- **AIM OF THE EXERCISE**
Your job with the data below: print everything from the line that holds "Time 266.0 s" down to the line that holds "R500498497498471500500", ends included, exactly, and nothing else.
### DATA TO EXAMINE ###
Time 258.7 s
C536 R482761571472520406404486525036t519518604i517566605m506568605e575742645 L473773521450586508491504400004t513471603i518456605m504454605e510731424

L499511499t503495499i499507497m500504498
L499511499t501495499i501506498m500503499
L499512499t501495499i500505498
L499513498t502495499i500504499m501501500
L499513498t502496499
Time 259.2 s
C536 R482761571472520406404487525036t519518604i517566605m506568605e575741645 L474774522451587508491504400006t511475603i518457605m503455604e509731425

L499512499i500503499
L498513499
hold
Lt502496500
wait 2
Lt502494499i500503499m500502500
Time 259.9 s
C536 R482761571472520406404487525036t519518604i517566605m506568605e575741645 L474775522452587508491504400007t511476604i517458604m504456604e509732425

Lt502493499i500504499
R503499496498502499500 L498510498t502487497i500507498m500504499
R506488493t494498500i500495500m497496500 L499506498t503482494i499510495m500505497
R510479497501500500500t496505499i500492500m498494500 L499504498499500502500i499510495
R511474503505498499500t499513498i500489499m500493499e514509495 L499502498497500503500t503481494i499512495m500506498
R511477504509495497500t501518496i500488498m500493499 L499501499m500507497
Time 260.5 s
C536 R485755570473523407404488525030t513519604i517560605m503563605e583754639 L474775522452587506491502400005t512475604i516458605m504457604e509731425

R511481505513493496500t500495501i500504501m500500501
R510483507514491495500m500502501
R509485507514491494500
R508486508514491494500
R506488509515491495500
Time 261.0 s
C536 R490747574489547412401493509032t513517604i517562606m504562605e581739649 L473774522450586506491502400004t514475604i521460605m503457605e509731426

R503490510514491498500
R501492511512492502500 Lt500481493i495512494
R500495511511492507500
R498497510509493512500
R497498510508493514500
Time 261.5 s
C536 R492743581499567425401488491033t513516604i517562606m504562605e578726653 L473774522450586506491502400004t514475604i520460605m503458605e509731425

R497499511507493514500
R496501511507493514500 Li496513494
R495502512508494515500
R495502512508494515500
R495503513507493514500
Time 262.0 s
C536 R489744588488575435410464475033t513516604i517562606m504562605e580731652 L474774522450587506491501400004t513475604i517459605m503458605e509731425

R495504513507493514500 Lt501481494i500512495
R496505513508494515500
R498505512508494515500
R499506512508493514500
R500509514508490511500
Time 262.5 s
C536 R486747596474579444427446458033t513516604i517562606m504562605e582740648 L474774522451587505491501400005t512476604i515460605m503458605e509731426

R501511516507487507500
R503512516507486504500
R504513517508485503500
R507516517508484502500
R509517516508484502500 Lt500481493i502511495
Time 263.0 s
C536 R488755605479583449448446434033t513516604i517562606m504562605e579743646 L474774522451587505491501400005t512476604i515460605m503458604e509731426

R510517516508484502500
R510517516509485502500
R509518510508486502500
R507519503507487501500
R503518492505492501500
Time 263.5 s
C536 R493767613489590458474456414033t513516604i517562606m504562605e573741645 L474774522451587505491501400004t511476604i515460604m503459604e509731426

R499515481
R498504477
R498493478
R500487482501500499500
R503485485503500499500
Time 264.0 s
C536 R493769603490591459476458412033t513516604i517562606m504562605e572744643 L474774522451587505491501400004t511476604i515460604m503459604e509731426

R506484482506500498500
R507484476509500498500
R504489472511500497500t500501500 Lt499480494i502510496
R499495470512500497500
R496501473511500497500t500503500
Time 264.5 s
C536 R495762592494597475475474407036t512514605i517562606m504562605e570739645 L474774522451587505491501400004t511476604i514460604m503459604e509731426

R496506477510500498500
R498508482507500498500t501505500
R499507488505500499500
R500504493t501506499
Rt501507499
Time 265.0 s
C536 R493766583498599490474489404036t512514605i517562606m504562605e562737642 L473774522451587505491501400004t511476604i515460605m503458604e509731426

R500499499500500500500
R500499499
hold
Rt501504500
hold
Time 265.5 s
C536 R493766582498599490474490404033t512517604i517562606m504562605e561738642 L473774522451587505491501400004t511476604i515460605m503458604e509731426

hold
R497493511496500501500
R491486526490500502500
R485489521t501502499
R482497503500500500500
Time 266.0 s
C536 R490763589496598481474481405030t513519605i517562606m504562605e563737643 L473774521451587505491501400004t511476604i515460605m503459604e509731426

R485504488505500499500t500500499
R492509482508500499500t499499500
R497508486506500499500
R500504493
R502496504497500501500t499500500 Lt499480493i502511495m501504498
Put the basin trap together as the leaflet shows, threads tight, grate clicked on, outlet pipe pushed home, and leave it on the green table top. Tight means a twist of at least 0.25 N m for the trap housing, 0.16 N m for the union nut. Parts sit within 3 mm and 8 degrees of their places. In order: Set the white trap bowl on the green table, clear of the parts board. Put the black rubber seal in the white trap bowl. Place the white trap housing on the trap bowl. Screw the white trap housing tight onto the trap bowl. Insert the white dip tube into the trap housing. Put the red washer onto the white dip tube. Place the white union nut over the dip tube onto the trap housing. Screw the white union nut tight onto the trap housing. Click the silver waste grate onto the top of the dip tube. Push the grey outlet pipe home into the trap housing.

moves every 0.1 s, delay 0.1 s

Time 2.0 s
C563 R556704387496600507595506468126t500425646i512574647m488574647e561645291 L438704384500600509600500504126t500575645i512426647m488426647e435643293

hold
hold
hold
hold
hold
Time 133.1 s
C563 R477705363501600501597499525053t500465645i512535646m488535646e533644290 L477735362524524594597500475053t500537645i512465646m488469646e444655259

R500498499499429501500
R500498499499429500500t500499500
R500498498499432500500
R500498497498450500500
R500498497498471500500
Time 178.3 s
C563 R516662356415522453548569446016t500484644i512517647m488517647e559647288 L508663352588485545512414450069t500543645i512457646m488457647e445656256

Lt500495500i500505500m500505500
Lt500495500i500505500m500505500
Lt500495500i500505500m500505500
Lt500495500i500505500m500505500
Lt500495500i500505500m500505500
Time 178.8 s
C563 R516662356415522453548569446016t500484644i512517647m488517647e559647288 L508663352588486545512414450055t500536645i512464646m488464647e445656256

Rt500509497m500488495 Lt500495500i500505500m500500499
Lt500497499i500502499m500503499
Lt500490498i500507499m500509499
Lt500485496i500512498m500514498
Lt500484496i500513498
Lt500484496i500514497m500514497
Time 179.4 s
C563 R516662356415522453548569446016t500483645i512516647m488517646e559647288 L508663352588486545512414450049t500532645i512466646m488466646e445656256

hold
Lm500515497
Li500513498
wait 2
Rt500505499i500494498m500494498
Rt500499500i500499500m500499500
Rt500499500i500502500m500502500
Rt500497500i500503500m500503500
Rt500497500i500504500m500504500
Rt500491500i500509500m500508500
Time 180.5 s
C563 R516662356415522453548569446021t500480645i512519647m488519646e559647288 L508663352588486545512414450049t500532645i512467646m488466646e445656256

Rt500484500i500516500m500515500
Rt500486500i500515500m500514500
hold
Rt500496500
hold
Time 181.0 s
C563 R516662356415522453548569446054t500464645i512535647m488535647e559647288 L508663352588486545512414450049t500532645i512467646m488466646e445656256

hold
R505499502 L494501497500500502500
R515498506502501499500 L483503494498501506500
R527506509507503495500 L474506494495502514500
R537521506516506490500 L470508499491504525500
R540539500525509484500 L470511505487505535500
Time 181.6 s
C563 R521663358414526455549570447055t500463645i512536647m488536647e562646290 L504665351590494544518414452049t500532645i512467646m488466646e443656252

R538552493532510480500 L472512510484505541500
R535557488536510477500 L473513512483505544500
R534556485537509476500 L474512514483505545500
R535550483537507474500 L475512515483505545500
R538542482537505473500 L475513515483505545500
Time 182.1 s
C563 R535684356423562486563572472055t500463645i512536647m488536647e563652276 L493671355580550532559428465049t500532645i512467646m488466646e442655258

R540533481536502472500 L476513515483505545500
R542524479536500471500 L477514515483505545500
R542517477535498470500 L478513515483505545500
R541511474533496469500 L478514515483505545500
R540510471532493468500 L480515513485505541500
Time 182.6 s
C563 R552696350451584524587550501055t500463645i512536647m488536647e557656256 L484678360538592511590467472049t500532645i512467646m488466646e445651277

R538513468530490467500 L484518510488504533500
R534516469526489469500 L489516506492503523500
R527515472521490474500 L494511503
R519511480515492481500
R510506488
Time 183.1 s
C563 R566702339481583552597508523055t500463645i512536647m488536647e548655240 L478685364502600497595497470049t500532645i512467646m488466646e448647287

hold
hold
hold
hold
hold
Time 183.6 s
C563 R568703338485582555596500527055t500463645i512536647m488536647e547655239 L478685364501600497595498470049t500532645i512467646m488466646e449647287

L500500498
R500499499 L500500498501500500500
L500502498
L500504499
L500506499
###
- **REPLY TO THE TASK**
Time 266.0 s
C536 R490763589496598481474481405030t513519605i517562606m504562605e563737643 L473774521451587505491501400004t511476604i515460605m503459604e509731426

R485504488505500499500t500500499
R492509482508500499500t499499500
R497508486506500499500
R500504493
R502496504497500501500t499500500 Lt499480493i502511495m501504498
Put the basin trap together as the leaflet shows, threads tight, grate clicked on, outlet pipe pushed home, and leave it on the green table top. Tight means a twist of at least 0.25 N m for the trap housing, 0.16 N m for the union nut. Parts sit within 3 mm and 8 degrees of their places. In order: Set the white trap bowl on the green table, clear of the parts board. Put the black rubber seal in the white trap bowl. Place the white trap housing on the trap bowl. Screw the white trap housing tight onto the trap bowl. Insert the white dip tube into the trap housing. Put the red washer onto the white dip tube. Place the white union nut over the dip tube onto the trap housing. Screw the white union nut tight onto the trap housing. Click the silver waste grate onto the top of the dip tube. Push the grey outlet pipe home into the trap housing.

moves every 0.1 s, delay 0.1 s

Time 2.0 s
C563 R556704387496600507595506468126t500425646i512574647m488574647e561645291 L438704384500600509600500504126t500575645i512426647m488426647e435643293

hold
hold
hold
hold
hold
Time 133.1 s
C563 R477705363501600501597499525053t500465645i512535646m488535646e533644290 L477735362524524594597500475053t500537645i512465646m488469646e444655259

R500498499499429501500
R500498499499429500500t500499500
R500498498499432500500
R500498497498450500500
R500498497498471500500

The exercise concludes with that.